I’ll continue with some other examples in a coming post.

12 Responses

  1. Kelley Gee

    Is there any chance that you could share your melody map for “the priesthood is restored”?

    • Sharla Dance

      Angie Killian is the creator of the map. She posted it on the Facebook page Sharla Dance Teaching Methods (she is the one who named the Facebook group). She is amazing!

    • Sharla Dance

      Angie Killian is the one who created the Priesthood melody map. She posted it in the Sharla Dance Teaching Method Facebook page. She is an amazing woman!!! Thank you for asking!

  2. Mona

    Question- do you actually hand out a straw and box, a pillow, pencils etc to each child? How do you do that reverently and quickly enough? It seems when I do that, it takes several minutes and I lose everyone in the process or the sunbeams already have the pencils in their noses before the back row even gets them. Help!
    Thanks for all your ideas! I love them!

    • Sharla Dance

      Dear Mona,
      The activities I use in this video are geared to home video use. Our state still doesn’t allow Primary to meet. But in answer to your question, I do put the manipulatives that we are going to use that day in groups of 10 under the teacher’s chair. I don’t have the teachers pass them out until right when we are doing the activity. For instance, rhythm sticks. 20 in the bundle (each child will need two). I demonstrate the pattern, then ask the teacher to reach under their chair and pass out two per child. As the teachers are passing them out, I teach the pattern (even if all the children don’t have the sticks yet). The children don’t have time to “experiment” with the manipulative because we move right on. As soon as we are done doing the pattern and singing a couple of times, I ask the teachers to collect the manipulative.

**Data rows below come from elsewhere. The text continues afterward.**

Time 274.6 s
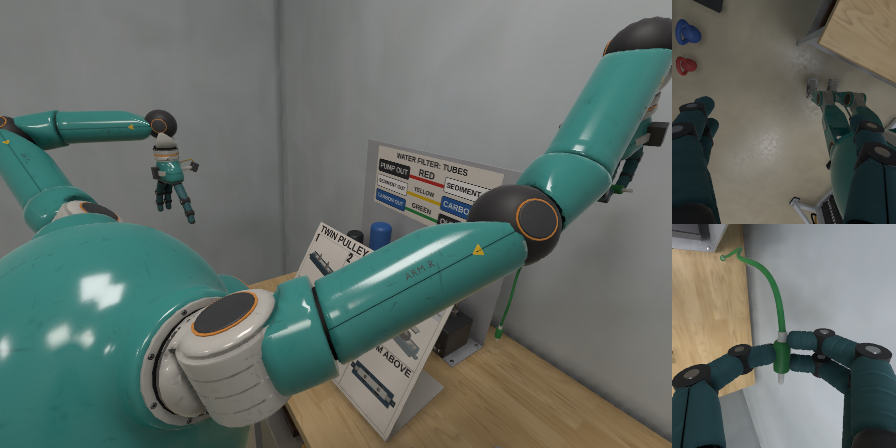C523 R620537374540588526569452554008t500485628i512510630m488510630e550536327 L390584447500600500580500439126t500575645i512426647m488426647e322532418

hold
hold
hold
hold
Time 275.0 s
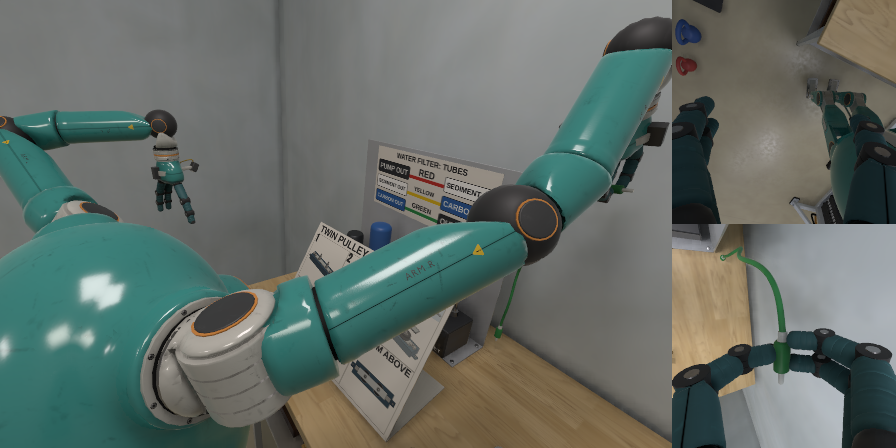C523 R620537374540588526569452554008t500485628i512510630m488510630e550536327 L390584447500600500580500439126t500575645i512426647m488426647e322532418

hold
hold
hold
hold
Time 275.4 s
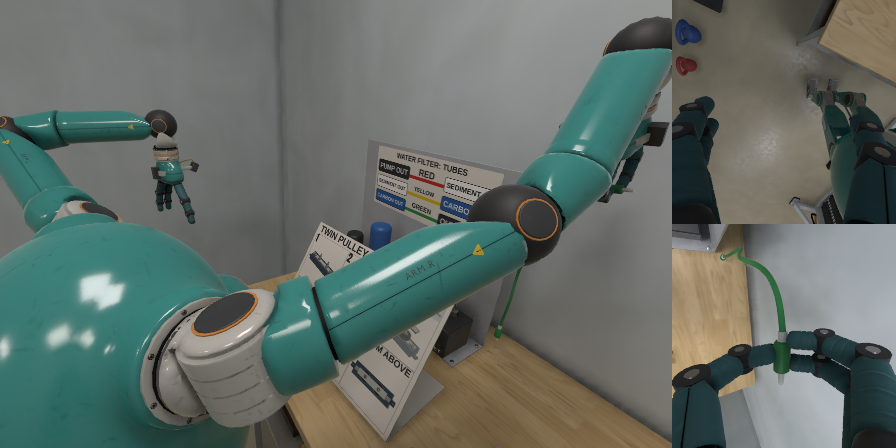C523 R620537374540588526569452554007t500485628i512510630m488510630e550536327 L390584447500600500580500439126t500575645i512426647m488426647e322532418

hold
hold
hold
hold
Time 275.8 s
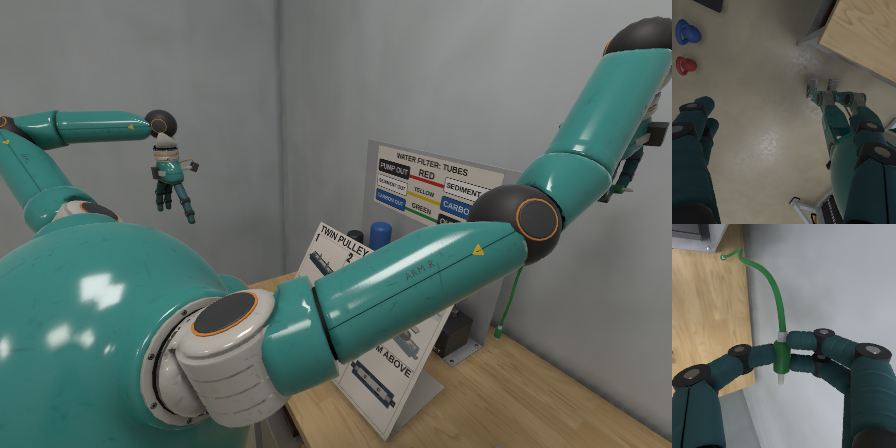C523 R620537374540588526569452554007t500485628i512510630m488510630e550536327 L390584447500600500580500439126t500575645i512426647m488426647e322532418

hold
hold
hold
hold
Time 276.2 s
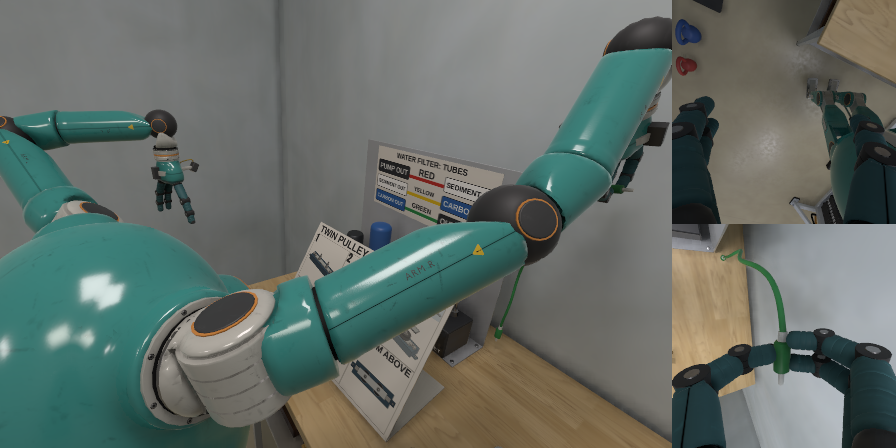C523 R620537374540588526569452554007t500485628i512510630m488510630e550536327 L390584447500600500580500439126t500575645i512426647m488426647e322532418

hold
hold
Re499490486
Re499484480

      I allow periods of transition where there may be a bit of what seems like chaos. It really is 1 or 2 minutes of time to transition from one activity to the next. That it is where the teachers pass things out or collect them back in. That is where I ask everyone to find a friend for a partner activity. That is where we move our focus from the front of the room to something under their chair or at the back of the room. Those bites of transition are essential and it gives a change of pace from being so intensely focused (needed for everyone’s brain).

      Thank you for asking!

  3. Sina solomona

    Thank you for sharing your ideas Much appreciated.
    Would you have and tips on teaching Joseph Smith first prayer please?

    • Sharla Dance

      Dear Sina,
      I did four videos using different ideas for Joseph Smith’s first prayer. They are on YouTube under Teaching Primary Music, Sharla Dance in January. Thank you for asking!